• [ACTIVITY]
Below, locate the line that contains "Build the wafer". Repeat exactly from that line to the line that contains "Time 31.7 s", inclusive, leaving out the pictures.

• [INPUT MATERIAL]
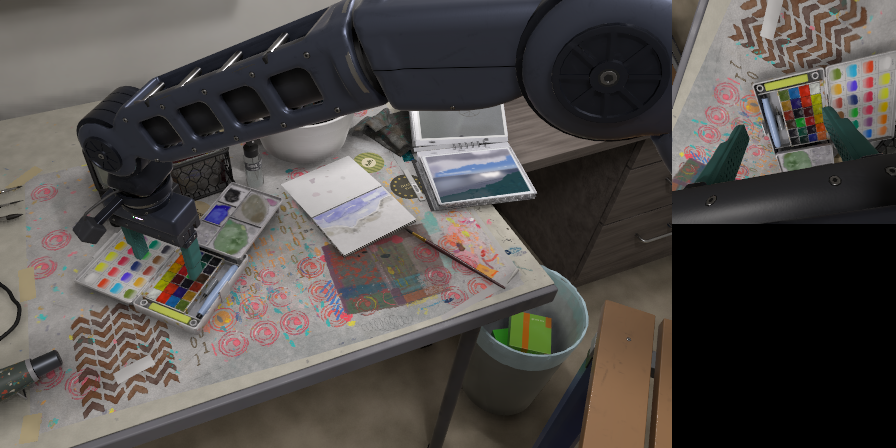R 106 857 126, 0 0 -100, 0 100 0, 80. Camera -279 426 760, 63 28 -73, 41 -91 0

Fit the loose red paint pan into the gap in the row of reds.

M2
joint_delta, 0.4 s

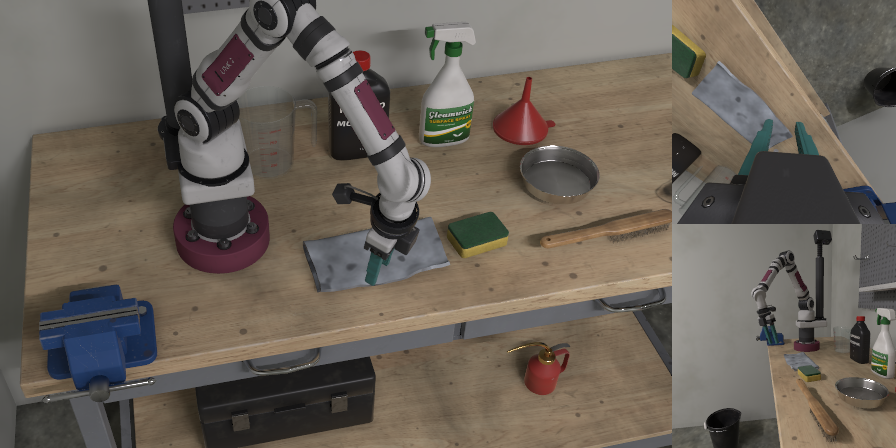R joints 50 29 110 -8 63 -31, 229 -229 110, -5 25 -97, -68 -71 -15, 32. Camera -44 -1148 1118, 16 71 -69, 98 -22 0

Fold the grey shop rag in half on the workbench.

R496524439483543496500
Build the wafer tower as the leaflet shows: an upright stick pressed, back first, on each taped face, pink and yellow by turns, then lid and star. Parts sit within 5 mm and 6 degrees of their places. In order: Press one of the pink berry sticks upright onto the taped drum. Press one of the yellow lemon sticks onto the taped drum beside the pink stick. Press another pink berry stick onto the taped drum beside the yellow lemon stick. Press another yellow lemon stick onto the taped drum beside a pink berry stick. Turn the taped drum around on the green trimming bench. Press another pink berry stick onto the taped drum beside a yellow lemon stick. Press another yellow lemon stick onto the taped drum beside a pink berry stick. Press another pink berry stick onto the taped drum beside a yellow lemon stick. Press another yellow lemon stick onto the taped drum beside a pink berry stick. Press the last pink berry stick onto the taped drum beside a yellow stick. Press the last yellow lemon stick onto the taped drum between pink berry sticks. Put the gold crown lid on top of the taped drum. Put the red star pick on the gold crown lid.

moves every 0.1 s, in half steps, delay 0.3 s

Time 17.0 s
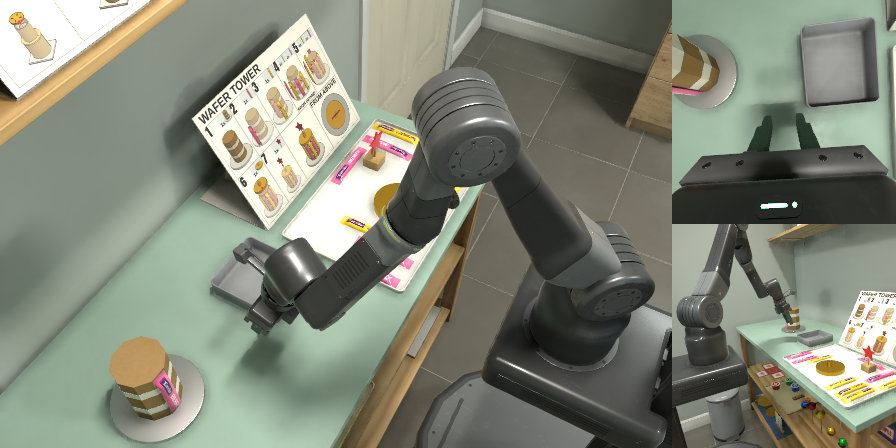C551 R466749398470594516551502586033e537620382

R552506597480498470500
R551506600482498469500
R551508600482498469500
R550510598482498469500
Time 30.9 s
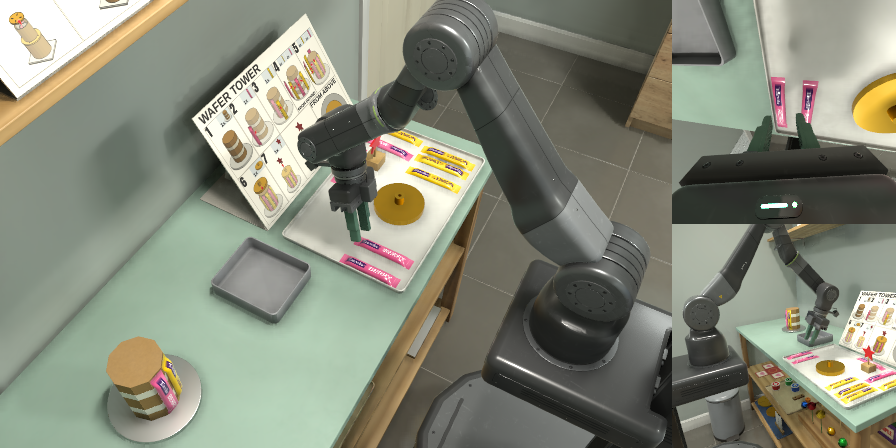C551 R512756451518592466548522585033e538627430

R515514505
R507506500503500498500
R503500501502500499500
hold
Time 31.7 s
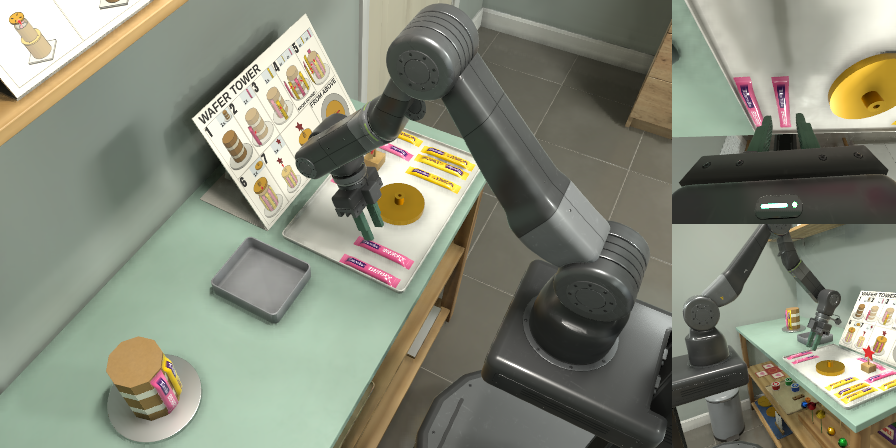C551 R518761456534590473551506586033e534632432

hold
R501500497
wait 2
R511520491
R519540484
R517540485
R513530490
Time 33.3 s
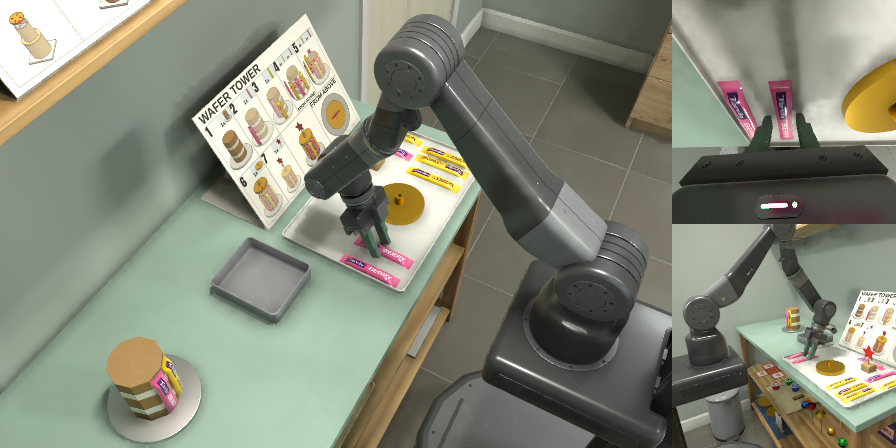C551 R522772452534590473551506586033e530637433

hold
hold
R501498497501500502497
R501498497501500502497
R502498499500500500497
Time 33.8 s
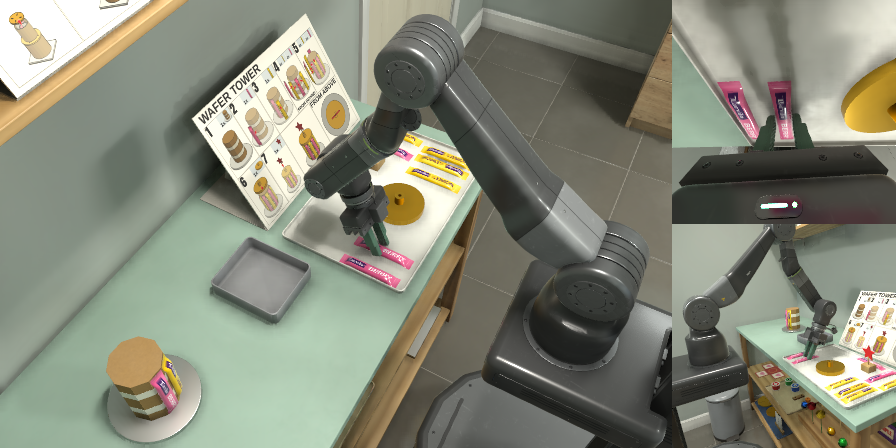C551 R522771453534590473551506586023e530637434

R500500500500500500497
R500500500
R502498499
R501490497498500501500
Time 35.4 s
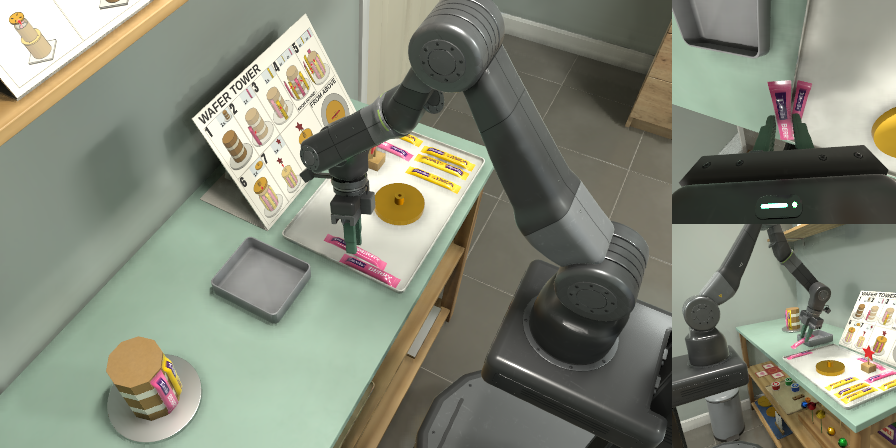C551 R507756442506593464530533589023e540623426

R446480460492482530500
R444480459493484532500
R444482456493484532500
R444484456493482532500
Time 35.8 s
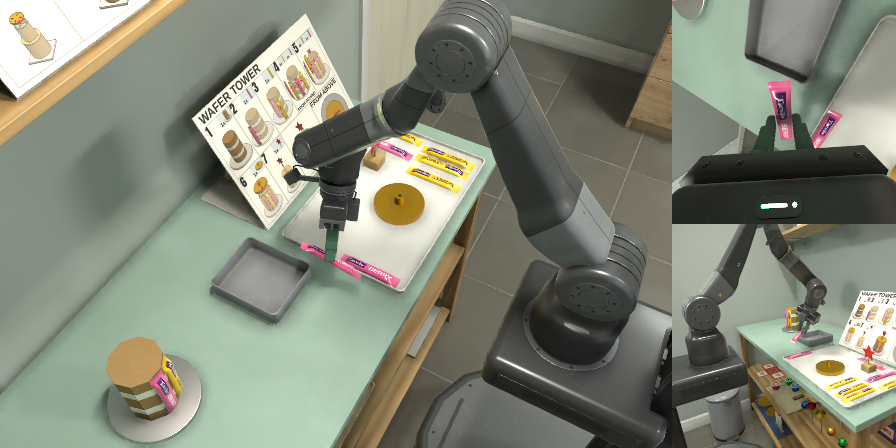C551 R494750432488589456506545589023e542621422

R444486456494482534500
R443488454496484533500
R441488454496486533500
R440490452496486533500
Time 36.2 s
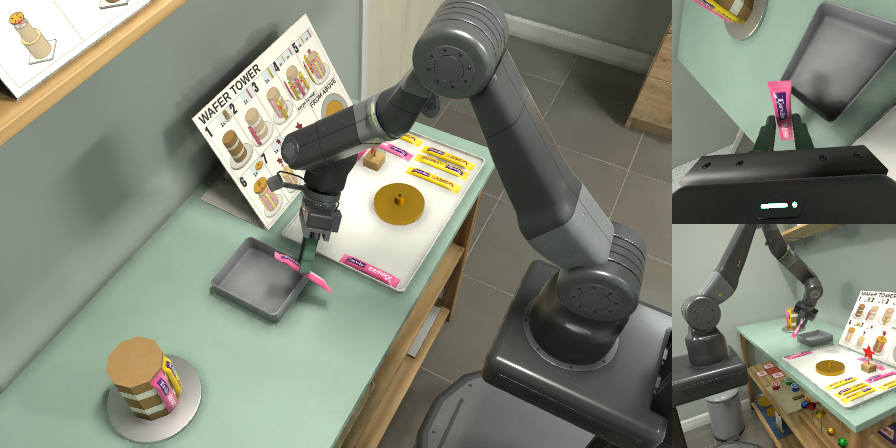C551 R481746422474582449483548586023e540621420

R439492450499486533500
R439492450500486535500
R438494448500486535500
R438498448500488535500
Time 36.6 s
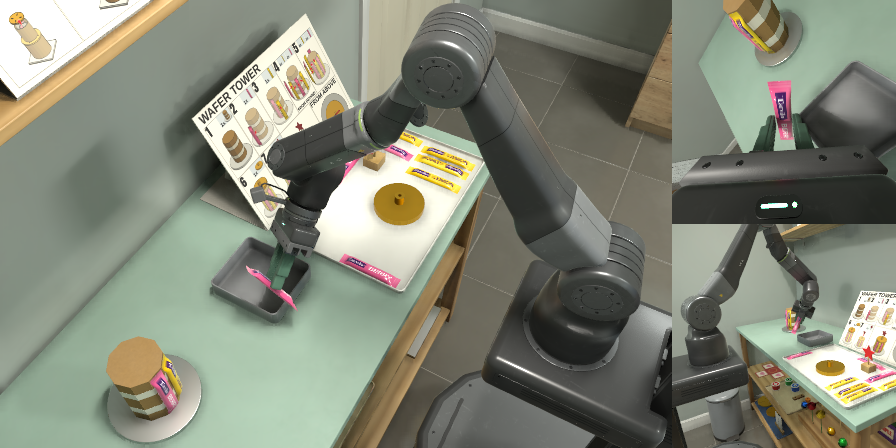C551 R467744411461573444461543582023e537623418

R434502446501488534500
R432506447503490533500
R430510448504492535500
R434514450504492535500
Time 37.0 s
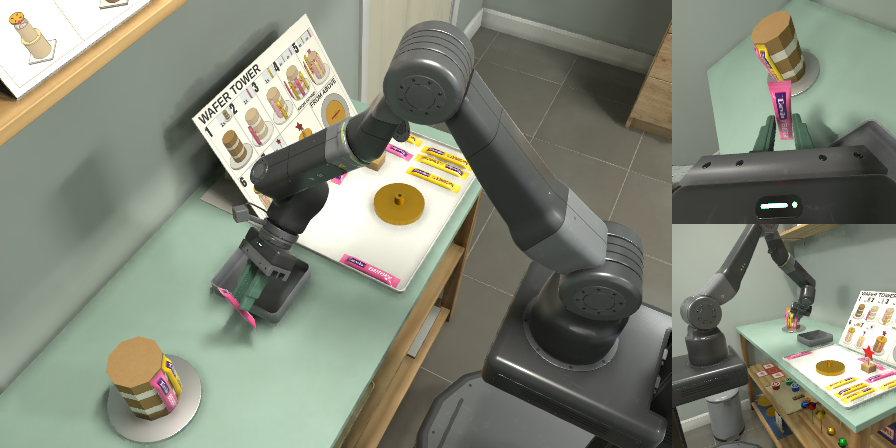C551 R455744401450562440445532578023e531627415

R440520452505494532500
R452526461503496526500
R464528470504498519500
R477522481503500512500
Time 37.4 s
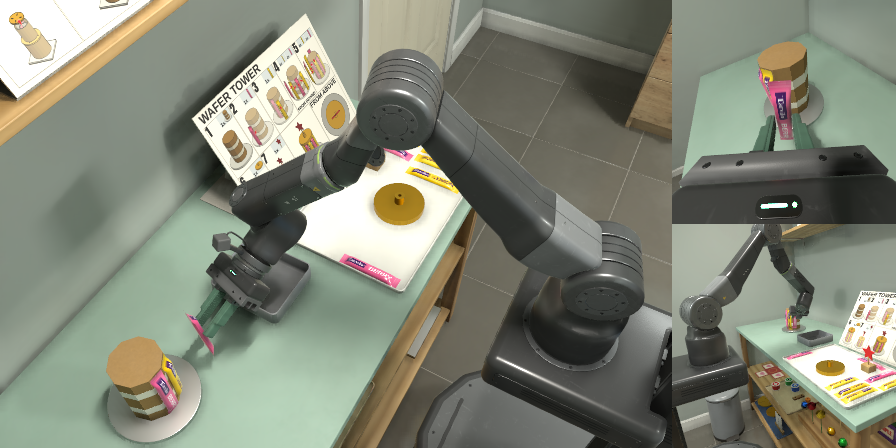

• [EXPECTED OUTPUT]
Build the wafer tower as the leaflet shows: an upright stick pressed, back first, on each taped face, pink and yellow by turns, then lid and star. Parts sit within 5 mm and 6 degrees of their places. In order: Press one of the pink berry sticks upright onto the taped drum. Press one of the yellow lemon sticks onto the taped drum beside the pink stick. Press another pink berry stick onto the taped drum beside the yellow lemon stick. Press another yellow lemon stick onto the taped drum beside a pink berry stick. Turn the taped drum around on the green trimming bench. Press another pink berry stick onto the taped drum beside a yellow lemon stick. Press another yellow lemon stick onto the taped drum beside a pink berry stick. Press another pink berry stick onto the taped drum beside a yellow lemon stick. Press another yellow lemon stick onto the taped drum beside a pink berry stick. Press the last pink berry stick onto the taped drum beside a yellow stick. Press the last yellow lemon stick onto the taped drum between pink berry sticks. Put the gold crown lid on top of the taped drum. Put the red star pick on the gold crown lid.

moves every 0.1 s, in half steps, delay 0.3 s

Time 17.0 s
C551 R466749398470594516551502586033e537620382

R552506597480498470500
R551506600482498469500
R551508600482498469500
R550510598482498469500
Time 30.9 s
C551 R512756451518592466548522585033e538627430

R515514505
R507506500503500498500
R503500501502500499500
hold
Time 31.7 s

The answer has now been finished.